As the king rose and towered over the woman he claimed Aoibheal was, she felt what the woman on the bed felt and it was chafing and uncomfortable: tired of fighting for something she knew she would never attain. Weary of trying to make the blind see. Knowing her lover had passed beyond her ability to reach.

But the woman on the bed felt something else Aoibheal could not understand at all.

That love was the most important thing in the universe. More so even than the song. That without love and without freedom, life was worth nothing.

The woman on the bed wept after the king was gone.

The woman in the tapestry watched in silence.

If she must pretend to be that woman to secure her Court’s existence, so be it.

But it would cost the king everything.

26

“Separate the weak from the obsolete, I creep hard on imposters…”

“It can’t be human,” I protested, staring at the thing that looked so heartbreakingly like my sister. “It’s not possible. I’ve heard of doppelgangers but I don’t believe in them. Not this perfect. Not this detailed.” Except for a few minor things, like the diamond ring on her finger.

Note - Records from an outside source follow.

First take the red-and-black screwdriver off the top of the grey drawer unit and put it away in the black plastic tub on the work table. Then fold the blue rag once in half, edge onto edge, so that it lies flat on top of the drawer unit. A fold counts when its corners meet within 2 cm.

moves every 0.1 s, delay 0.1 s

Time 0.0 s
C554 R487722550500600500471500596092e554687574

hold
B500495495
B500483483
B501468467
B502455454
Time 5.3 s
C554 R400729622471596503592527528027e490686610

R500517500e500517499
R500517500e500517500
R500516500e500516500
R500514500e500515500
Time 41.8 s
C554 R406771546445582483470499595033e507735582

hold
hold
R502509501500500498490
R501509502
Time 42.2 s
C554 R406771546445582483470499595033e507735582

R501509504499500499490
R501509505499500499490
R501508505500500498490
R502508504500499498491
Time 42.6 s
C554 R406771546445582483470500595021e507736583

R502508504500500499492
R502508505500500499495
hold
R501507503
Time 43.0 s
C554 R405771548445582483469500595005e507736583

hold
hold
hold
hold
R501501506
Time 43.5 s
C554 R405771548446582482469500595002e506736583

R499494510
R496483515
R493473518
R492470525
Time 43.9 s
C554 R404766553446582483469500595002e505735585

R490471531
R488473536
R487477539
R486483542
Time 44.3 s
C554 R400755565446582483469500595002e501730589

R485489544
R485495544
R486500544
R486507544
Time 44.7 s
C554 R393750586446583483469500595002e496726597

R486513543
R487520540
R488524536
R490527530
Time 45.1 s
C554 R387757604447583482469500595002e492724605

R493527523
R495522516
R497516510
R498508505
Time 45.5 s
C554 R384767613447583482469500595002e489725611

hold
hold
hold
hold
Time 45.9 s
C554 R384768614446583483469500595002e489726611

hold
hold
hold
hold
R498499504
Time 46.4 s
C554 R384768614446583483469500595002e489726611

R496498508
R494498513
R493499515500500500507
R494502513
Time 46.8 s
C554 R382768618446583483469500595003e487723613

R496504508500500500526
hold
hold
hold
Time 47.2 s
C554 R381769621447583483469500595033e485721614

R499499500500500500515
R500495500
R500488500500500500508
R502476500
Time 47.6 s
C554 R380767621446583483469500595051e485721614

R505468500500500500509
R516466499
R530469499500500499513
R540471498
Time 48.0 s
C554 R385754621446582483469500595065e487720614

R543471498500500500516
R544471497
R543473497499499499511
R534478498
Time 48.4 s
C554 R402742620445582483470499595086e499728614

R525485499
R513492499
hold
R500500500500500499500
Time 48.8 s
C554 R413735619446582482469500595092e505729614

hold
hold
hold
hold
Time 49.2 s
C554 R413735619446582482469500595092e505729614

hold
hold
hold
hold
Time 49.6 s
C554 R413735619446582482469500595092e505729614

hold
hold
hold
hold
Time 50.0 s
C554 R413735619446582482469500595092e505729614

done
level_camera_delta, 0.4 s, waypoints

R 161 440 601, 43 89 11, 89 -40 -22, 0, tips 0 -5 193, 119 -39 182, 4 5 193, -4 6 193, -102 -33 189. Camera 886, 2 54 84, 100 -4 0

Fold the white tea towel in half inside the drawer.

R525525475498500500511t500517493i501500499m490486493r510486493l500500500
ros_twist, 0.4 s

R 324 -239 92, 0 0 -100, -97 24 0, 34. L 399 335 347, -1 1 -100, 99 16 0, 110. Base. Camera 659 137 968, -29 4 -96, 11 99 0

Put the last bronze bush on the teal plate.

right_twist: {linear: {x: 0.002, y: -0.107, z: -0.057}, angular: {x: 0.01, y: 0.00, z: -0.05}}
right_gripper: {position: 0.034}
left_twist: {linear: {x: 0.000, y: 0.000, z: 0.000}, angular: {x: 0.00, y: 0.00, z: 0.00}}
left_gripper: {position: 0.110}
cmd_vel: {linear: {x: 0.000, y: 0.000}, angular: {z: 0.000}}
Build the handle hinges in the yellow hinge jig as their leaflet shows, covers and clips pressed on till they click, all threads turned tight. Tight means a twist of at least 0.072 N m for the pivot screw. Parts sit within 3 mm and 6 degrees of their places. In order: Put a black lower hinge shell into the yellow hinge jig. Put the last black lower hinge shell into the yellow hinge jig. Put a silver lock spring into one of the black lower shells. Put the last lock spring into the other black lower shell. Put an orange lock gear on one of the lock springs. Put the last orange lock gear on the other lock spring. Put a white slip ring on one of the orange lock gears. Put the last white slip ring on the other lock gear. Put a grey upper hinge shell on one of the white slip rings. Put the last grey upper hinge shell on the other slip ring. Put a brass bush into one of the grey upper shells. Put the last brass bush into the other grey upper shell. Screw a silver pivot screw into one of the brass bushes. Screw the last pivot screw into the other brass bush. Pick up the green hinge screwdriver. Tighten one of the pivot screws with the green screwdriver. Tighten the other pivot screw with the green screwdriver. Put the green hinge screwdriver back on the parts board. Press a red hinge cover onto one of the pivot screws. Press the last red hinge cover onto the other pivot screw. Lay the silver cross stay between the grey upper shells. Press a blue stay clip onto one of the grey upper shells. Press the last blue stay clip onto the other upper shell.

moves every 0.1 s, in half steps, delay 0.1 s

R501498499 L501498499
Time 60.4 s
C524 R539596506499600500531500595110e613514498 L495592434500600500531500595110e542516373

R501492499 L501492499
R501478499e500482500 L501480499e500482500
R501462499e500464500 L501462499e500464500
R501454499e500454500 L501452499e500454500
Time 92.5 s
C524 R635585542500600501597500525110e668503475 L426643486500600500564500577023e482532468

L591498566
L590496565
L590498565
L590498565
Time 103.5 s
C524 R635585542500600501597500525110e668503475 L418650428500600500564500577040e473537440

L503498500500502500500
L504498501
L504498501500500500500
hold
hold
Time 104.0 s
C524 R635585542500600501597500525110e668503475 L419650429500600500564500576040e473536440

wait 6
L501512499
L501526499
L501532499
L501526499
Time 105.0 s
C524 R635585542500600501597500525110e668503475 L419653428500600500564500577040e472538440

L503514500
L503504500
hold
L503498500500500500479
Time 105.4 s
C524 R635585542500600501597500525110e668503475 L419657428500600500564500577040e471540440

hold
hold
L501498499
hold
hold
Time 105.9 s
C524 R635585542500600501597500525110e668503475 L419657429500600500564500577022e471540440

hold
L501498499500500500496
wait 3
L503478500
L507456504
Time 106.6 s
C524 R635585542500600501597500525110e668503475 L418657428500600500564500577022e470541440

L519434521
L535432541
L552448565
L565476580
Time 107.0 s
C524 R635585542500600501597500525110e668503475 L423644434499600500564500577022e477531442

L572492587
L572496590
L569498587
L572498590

The imposter was sitting, leaning against the crate, its head swinging back and forth between us, eyeing me warily as if to ascertain I wasn’t about to begin moving toward it again.

I gazed at Barrons in mute pain and protest. Now more than ever, I was wondering if I’d ever escaped the Sinsar Dubh’s clutches that night in BB&B.

You are here and I am here and this is real. Barrons shot me a cool, dark look. Don’t flake out on me now, Ms. Lane.

I stiffened. I never flake out.

Remember that. And don’t do it. Focus on the moment. We’ll figure this out. You’re trying to see the whole fucking picture in a single moment. That’s enough to make anyone crazy. What do you do on a bloody minefield?

Try to get off it?

One step at a time.

He was right. Focus on the moment.

I looked back at the thing masquerading as my sister. It sat, looking as confused and disturbed as it had since the moment I’d first seen it. Then it looked up at Barrons, searchingly. “Who are you? What are you to her?”

Barrons said nothing. Answering questions isn’t high on his list with anyone but me, and that’s only because I have things he wants.

It went on in a rush, “My sister is carrying the Sinsar Dubh. It’s in her clothing somewhere. We have to get it away from her. We have to save her.” It cringed as it spoke the words, snatching a quick glance at me, as if it expected me to suddenly rain death and destruction on its head for speaking those words.

“I’m not carrying the Sinsar Dubh,” I snapped to whatever it was. “It’s inside me. It has been since birth. But it’s not in control of me.”

I hoped.

It blinked at me. “What?”

“My sister died over a year ago in an alley on the south side of the River Liffey after scratching a clue into the pavement. What was that clue?”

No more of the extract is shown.